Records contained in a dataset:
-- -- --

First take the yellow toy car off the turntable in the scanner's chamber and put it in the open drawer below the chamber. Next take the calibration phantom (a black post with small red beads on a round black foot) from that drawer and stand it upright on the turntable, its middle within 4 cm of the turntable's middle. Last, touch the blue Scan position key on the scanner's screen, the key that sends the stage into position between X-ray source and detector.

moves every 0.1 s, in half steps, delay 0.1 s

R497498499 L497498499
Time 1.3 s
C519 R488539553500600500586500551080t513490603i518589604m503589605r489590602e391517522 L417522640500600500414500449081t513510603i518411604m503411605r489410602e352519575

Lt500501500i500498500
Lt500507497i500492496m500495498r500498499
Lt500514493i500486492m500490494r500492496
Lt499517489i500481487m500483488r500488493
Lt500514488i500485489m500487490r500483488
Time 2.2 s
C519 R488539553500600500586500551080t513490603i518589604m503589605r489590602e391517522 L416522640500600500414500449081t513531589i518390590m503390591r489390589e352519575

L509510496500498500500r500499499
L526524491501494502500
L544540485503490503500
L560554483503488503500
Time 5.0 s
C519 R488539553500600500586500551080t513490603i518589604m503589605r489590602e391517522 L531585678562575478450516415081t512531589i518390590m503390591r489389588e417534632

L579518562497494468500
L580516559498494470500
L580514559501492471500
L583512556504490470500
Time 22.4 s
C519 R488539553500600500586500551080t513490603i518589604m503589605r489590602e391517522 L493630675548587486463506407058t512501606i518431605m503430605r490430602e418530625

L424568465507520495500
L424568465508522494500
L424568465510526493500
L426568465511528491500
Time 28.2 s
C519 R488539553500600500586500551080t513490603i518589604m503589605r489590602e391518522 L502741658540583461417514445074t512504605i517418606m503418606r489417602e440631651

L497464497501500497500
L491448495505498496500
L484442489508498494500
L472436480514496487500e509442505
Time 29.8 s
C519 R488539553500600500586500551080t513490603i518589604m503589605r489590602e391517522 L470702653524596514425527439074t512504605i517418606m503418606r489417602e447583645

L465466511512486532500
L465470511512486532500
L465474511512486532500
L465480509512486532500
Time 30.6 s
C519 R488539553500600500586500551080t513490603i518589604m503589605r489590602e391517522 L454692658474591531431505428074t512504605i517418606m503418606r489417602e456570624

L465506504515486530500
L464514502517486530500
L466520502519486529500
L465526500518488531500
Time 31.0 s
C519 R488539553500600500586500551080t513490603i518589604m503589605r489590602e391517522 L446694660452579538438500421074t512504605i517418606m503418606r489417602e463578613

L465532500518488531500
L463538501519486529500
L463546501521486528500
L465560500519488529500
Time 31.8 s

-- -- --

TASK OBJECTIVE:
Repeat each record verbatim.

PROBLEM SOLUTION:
First take the yellow toy car off the turntable in the scanner's chamber and put it in the open drawer below the chamber. Next take the calibration phantom (a black post with small red beads on a round black foot) from that drawer and stand it upright on the turntable, its middle within 4 cm of the turntable's middle. Last, touch the blue Scan position key on the scanner's screen, the key that sends the stage into position between X-ray source and detector.

moves every 0.1 s, in half steps, delay 0.1 s

R497498499 L497498499
Time 1.3 s
C519 R488539553500600500586500551080t513490603i518589604m503589605r489590602e391517522 L417522640500600500414500449081t513510603i518411604m503411605r489410602e352519575

Lt500501500i500498500
Lt500507497i500492496m500495498r500498499
Lt500514493i500486492m500490494r500492496
Lt499517489i500481487m500483488r500488493
Lt500514488i500485489m500487490r500483488
Time 2.2 s
C519 R488539553500600500586500551080t513490603i518589604m503589605r489590602e391517522 L416522640500600500414500449081t513531589i518390590m503390591r489390589e352519575

L509510496500498500500r500499499
L526524491501494502500
L544540485503490503500
L560554483503488503500
Time 5.0 s
C519 R488539553500600500586500551080t513490603i518589604m503589605r489590602e391517522 L531585678562575478450516415081t512531589i518390590m503390591r489389588e417534632

L579518562497494468500
L580516559498494470500
L580514559501492471500
L583512556504490470500
Time 22.4 s
C519 R488539553500600500586500551080t513490603i518589604m503589605r489590602e391517522 L493630675548587486463506407058t512501606i518431605m503430605r490430602e418530625

L424568465507520495500
L424568465508522494500
L424568465510526493500
L426568465511528491500
Time 28.2 s
C519 R488539553500600500586500551080t513490603i518589604m503589605r489590602e391518522 L502741658540583461417514445074t512504605i517418606m503418606r489417602e440631651

L497464497501500497500
L491448495505498496500
L484442489508498494500
L472436480514496487500e509442505
Time 29.8 s
C519 R488539553500600500586500551080t513490603i518589604m503589605r489590602e391517522 L470702653524596514425527439074t512504605i517418606m503418606r489417602e447583645

L465466511512486532500
L465470511512486532500
L465474511512486532500
L465480509512486532500
Time 30.6 s
C519 R488539553500600500586500551080t513490603i518589604m503589605r489590602e391517522 L454692658474591531431505428074t512504605i517418606m503418606r489417602e456570624

L465506504515486530500
L464514502517486530500
L466520502519486529500
L465526500518488531500
Time 31.0 s
C519 R488539553500600500586500551080t513490603i518589604m503589605r489590602e391517522 L446694660452579538438500421074t512504605i517418606m503418606r489417602e463578613

L465532500518488531500
L463538501519486529500
L463546501521486528500
L465560500519488529500
Time 31.8 s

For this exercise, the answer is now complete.